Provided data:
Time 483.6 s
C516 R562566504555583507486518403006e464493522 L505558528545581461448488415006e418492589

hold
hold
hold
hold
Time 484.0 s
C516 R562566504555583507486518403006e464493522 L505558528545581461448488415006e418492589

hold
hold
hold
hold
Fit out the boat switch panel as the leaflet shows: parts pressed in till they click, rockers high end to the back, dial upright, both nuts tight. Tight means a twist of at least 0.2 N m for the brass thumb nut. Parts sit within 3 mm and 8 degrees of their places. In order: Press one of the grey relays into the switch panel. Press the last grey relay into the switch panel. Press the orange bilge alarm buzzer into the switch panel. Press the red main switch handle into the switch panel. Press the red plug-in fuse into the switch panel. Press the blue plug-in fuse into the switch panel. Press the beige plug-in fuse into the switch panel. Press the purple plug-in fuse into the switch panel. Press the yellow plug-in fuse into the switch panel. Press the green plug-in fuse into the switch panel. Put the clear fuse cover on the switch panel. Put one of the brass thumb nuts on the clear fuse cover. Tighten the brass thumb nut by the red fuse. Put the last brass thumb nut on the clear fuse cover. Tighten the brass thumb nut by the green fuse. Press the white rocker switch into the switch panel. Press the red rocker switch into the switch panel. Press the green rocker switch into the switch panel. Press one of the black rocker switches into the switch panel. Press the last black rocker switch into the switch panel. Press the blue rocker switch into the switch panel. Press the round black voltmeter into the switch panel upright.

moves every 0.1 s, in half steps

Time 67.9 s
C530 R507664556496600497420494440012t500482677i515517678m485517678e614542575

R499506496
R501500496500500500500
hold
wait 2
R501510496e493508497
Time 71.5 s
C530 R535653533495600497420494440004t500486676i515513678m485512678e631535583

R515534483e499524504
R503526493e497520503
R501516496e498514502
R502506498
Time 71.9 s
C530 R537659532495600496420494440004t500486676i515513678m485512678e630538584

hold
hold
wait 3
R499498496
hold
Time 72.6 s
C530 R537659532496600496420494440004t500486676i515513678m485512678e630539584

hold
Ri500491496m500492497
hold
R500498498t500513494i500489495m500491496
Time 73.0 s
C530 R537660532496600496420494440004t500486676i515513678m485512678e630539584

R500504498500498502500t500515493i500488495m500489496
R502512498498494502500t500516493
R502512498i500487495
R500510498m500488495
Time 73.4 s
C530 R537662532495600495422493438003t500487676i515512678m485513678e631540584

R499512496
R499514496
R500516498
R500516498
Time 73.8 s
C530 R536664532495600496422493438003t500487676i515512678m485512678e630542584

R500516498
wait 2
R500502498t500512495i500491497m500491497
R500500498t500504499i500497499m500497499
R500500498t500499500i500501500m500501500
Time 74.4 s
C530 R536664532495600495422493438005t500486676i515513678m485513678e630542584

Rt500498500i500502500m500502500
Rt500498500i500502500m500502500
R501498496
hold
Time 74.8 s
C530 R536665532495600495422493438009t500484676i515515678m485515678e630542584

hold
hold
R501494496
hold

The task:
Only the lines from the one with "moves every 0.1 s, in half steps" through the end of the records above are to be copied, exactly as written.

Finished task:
moves every 0.1 s, in half steps

Time 67.9 s
C530 R507664556496600497420494440012t500482677i515517678m485517678e614542575

R499506496
R501500496500500500500
hold
wait 2
R501510496e493508497
Time 71.5 s
C530 R535653533495600497420494440004t500486676i515513678m485512678e631535583

R515534483e499524504
R503526493e497520503
R501516496e498514502
R502506498
Time 71.9 s
C530 R537659532495600496420494440004t500486676i515513678m485512678e630538584

hold
hold
wait 3
R499498496
hold
Time 72.6 s
C530 R537659532496600496420494440004t500486676i515513678m485512678e630539584

hold
Ri500491496m500492497
hold
R500498498t500513494i500489495m500491496
Time 73.0 s
C530 R537660532496600496420494440004t500486676i515513678m485512678e630539584

R500504498500498502500t500515493i500488495m500489496
R502512498498494502500t500516493
R502512498i500487495
R500510498m500488495
Time 73.4 s
C530 R537662532495600495422493438003t500487676i515512678m485513678e631540584

R499512496
R499514496
R500516498
R500516498
Time 73.8 s
C530 R536664532495600496422493438003t500487676i515512678m485512678e630542584

R500516498
wait 2
R500502498t500512495i500491497m500491497
R500500498t500504499i500497499m500497499
R500500498t500499500i500501500m500501500
Time 74.4 s
C530 R536664532495600495422493438005t500486676i515513678m485513678e630542584

Rt500498500i500502500m500502500
Rt500498500i500502500m500502500
R501498496
hold
Time 74.8 s
C530 R536665532495600495422493438009t500484676i515515678m485515678e630542584

hold
hold
R501494496
hold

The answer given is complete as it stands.